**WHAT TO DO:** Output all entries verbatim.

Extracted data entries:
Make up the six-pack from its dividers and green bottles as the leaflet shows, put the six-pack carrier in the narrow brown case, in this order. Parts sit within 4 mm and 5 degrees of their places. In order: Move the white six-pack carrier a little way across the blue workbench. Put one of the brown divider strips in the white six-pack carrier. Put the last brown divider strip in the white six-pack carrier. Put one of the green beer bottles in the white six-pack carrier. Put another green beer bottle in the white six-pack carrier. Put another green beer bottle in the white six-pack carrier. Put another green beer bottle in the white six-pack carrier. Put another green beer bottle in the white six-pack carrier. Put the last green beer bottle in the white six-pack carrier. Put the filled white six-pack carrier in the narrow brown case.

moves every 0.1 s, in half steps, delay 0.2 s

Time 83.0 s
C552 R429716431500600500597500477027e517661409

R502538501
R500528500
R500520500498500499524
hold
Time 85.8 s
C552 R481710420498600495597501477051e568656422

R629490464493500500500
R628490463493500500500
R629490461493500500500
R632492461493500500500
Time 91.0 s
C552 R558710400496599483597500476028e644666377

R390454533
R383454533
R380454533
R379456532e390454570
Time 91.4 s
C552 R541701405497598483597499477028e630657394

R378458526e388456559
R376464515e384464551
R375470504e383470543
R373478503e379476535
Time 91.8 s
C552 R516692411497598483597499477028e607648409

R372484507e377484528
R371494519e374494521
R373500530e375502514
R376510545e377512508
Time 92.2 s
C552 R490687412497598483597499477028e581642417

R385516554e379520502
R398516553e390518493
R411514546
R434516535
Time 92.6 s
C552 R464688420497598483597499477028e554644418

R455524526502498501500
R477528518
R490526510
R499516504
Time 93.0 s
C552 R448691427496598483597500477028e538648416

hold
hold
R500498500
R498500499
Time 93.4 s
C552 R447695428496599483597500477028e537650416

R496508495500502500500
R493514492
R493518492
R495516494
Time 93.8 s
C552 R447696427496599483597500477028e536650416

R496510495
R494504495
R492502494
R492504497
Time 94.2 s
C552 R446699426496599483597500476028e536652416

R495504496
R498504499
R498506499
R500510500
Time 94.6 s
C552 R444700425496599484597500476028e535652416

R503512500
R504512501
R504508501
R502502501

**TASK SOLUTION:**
Make up the six-pack from its dividers and green bottles as the leaflet shows, put the six-pack carrier in the narrow brown case, in this order. Parts sit within 4 mm and 5 degrees of their places. In order: Move the white six-pack carrier a little way across the blue workbench. Put one of the brown divider strips in the white six-pack carrier. Put the last brown divider strip in the white six-pack carrier. Put one of the green beer bottles in the white six-pack carrier. Put another green beer bottle in the white six-pack carrier. Put another green beer bottle in the white six-pack carrier. Put another green beer bottle in the white six-pack carrier. Put another green beer bottle in the white six-pack carrier. Put the last green beer bottle in the white six-pack carrier. Put the filled white six-pack carrier in the narrow brown case.

moves every 0.1 s, in half steps, delay 0.2 s

Time 83.0 s
C552 R429716431500600500597500477027e517661409

R502538501
R500528500
R500520500498500499524
hold
Time 85.8 s
C552 R481710420498600495597501477051e568656422

R629490464493500500500
R628490463493500500500
R629490461493500500500
R632492461493500500500
Time 91.0 s
C552 R558710400496599483597500476028e644666377

R390454533
R383454533
R380454533
R379456532e390454570
Time 91.4 s
C552 R541701405497598483597499477028e630657394

R378458526e388456559
R376464515e384464551
R375470504e383470543
R373478503e379476535
Time 91.8 s
C552 R516692411497598483597499477028e607648409

R372484507e377484528
R371494519e374494521
R373500530e375502514
R376510545e377512508
Time 92.2 s
C552 R490687412497598483597499477028e581642417

R385516554e379520502
R398516553e390518493
R411514546
R434516535
Time 92.6 s
C552 R464688420497598483597499477028e554644418

R455524526502498501500
R477528518
R490526510
R499516504
Time 93.0 s
C552 R448691427496598483597500477028e538648416

hold
hold
R500498500
R498500499
Time 93.4 s
C552 R447695428496599483597500477028e537650416

R496508495500502500500
R493514492
R493518492
R495516494
Time 93.8 s
C552 R447696427496599483597500477028e536650416

R496510495
R494504495
R492502494
R492504497
Time 94.2 s
C552 R446699426496599483597500476028e536652416

R495504496
R498504499
R498506499
R500510500
Time 94.6 s
C552 R444700425496599484597500476028e535652416

R503512500
R504512501
R504508501
R502502501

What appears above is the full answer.